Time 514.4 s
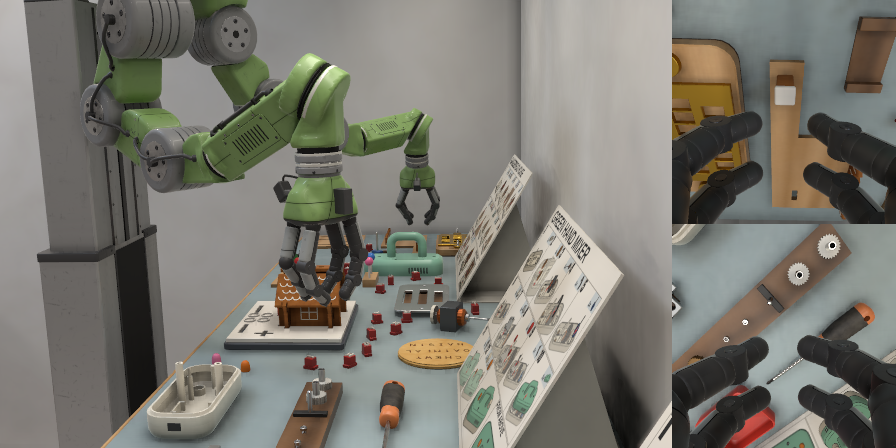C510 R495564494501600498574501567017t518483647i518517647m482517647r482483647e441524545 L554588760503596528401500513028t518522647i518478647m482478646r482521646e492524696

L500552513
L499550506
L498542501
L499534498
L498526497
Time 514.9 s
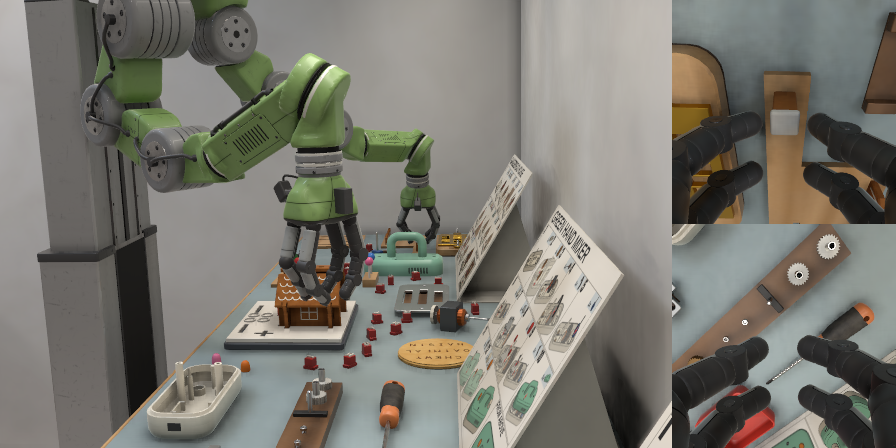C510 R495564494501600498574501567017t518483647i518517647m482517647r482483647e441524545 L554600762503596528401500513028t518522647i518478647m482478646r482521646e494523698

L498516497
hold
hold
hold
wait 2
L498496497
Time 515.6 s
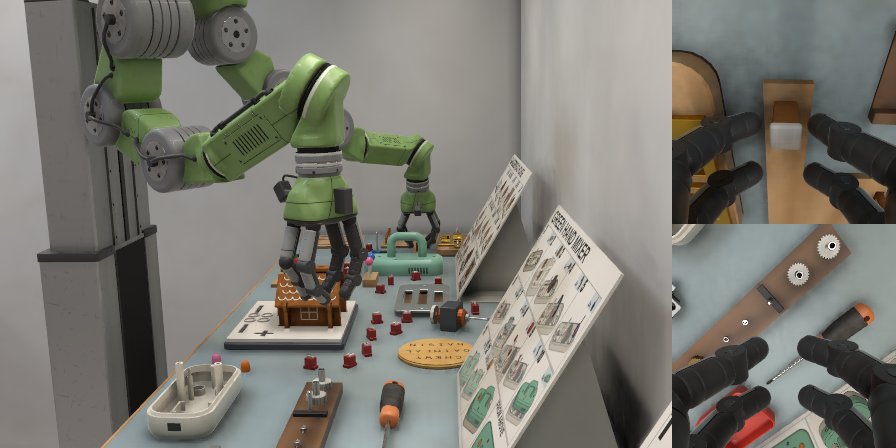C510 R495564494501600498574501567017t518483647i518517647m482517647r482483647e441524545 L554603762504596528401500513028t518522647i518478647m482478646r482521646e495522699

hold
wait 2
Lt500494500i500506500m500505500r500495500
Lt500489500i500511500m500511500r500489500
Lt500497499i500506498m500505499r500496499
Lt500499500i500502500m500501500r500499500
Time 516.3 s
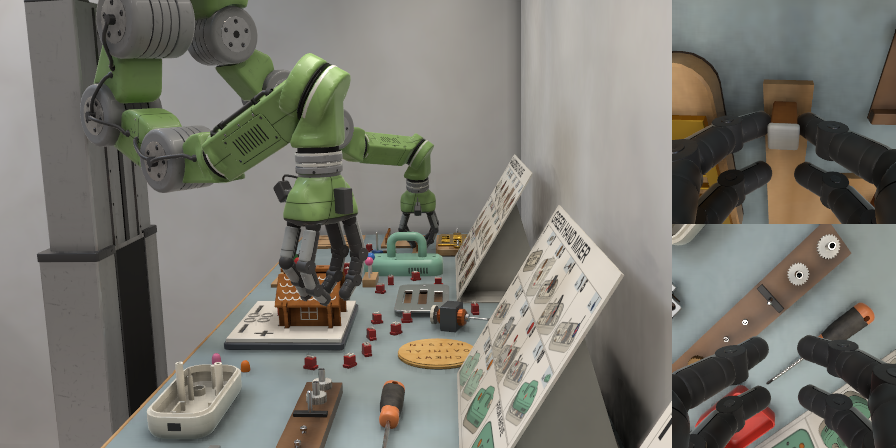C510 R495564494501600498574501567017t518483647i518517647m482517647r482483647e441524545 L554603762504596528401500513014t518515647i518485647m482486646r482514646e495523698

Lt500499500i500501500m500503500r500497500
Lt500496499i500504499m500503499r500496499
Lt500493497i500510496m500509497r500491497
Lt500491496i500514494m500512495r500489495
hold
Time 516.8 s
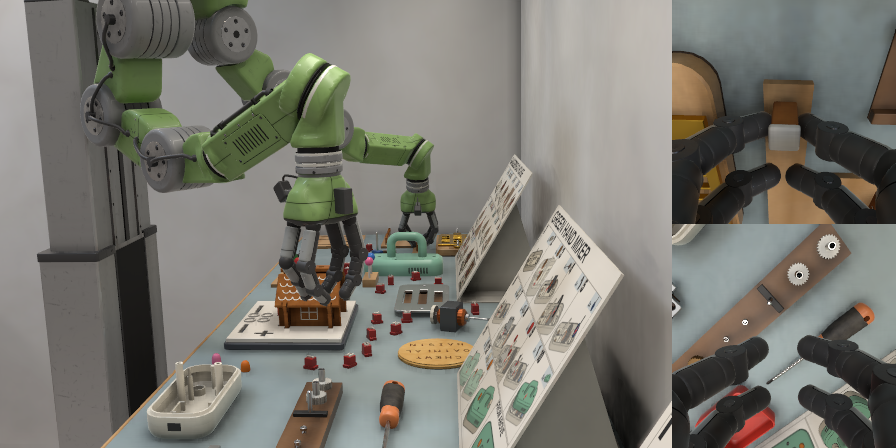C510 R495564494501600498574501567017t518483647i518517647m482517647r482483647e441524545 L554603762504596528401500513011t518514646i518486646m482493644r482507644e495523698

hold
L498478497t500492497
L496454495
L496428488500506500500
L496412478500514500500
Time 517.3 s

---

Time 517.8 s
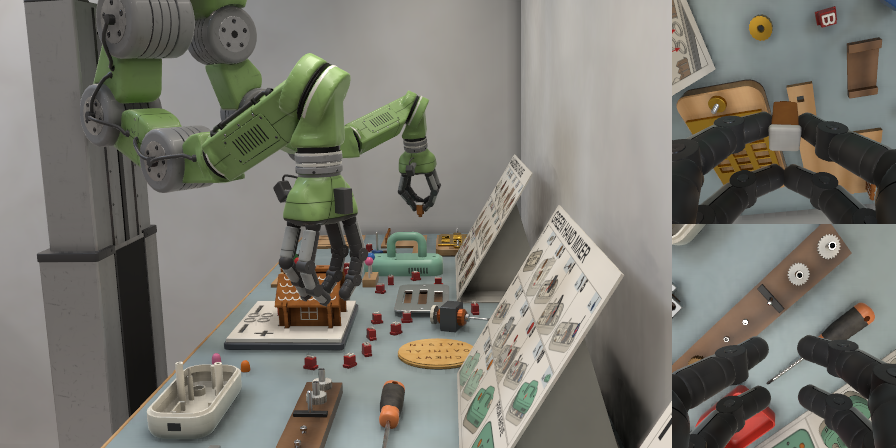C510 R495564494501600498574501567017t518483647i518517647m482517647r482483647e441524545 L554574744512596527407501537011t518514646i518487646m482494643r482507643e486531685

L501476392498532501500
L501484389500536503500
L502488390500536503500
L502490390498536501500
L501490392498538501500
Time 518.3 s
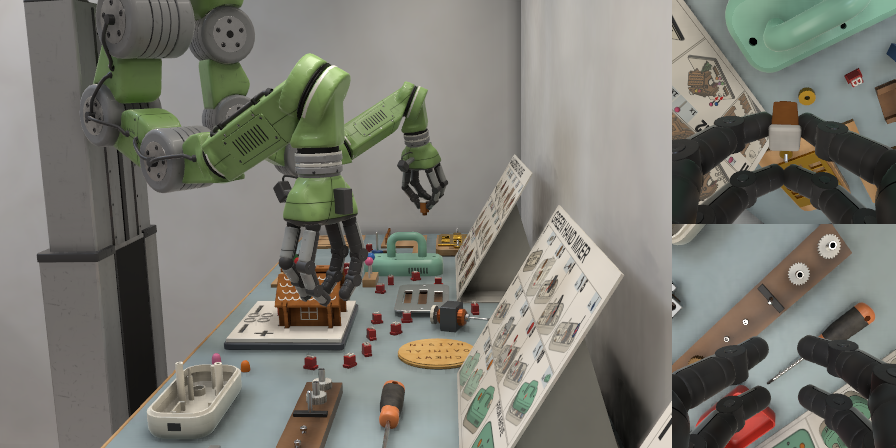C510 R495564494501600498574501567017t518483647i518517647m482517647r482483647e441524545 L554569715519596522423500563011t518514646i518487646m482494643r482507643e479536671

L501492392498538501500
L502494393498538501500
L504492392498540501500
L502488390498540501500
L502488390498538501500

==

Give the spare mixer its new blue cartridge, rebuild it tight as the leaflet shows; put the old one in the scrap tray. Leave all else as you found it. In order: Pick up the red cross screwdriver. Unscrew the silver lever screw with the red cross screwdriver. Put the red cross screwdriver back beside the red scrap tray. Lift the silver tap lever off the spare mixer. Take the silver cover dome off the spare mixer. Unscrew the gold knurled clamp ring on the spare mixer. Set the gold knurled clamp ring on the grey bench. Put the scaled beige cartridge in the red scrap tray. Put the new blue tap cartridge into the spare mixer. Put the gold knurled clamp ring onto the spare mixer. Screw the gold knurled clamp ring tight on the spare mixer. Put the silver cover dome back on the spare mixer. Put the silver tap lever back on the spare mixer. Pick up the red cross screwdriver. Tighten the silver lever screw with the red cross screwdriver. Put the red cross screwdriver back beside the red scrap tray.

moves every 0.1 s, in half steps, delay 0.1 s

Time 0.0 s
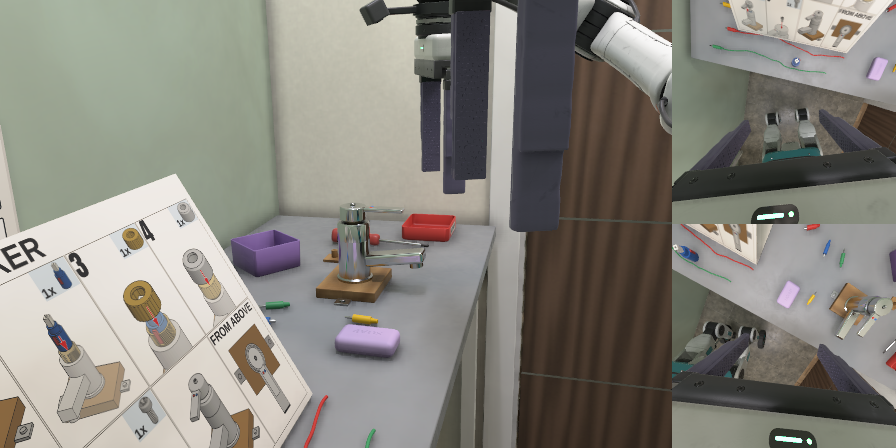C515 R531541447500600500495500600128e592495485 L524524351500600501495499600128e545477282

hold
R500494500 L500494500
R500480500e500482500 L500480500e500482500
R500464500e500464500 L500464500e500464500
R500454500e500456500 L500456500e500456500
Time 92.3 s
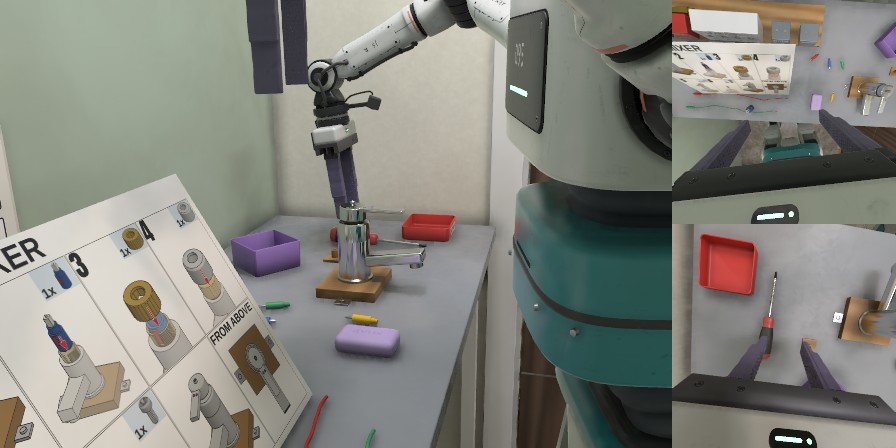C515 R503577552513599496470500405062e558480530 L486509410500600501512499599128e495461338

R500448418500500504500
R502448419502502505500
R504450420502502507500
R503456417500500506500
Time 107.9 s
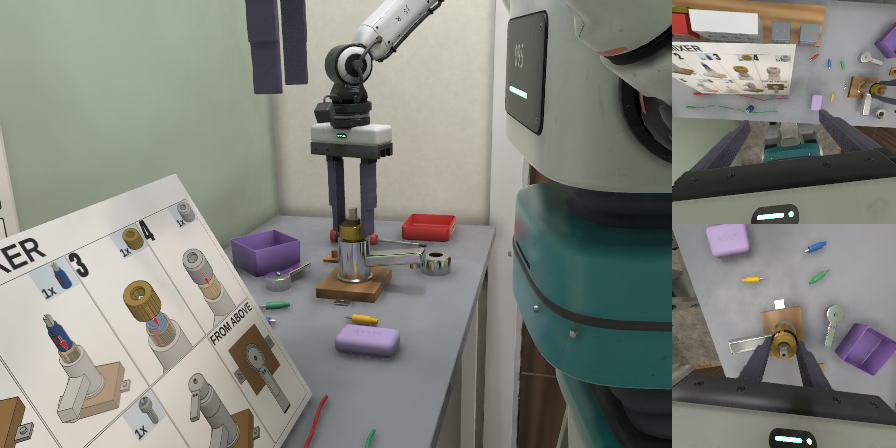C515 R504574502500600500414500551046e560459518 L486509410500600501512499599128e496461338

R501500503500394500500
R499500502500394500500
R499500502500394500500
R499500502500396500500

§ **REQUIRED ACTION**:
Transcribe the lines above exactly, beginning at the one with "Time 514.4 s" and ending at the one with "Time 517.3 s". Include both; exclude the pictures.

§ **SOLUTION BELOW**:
Time 514.4 s
C510 R495564494501600498574501567017t518483647i518517647m482517647r482483647e441524545 L554588760503596528401500513028t518522647i518478647m482478646r482521646e492524696

L500552513
L499550506
L498542501
L499534498
L498526497
Time 514.9 s
C510 R495564494501600498574501567017t518483647i518517647m482517647r482483647e441524545 L554600762503596528401500513028t518522647i518478647m482478646r482521646e494523698

L498516497
hold
hold
hold
wait 2
L498496497
Time 515.6 s
C510 R495564494501600498574501567017t518483647i518517647m482517647r482483647e441524545 L554603762504596528401500513028t518522647i518478647m482478646r482521646e495522699

hold
wait 2
Lt500494500i500506500m500505500r500495500
Lt500489500i500511500m500511500r500489500
Lt500497499i500506498m500505499r500496499
Lt500499500i500502500m500501500r500499500
Time 516.3 s
C510 R495564494501600498574501567017t518483647i518517647m482517647r482483647e441524545 L554603762504596528401500513014t518515647i518485647m482486646r482514646e495523698

Lt500499500i500501500m500503500r500497500
Lt500496499i500504499m500503499r500496499
Lt500493497i500510496m500509497r500491497
Lt500491496i500514494m500512495r500489495
hold
Time 516.8 s
C510 R495564494501600498574501567017t518483647i518517647m482517647r482483647e441524545 L554603762504596528401500513011t518514646i518486646m482493644r482507644e495523698

hold
L498478497t500492497
L496454495
L496428488500506500500
L496412478500514500500
Time 517.3 s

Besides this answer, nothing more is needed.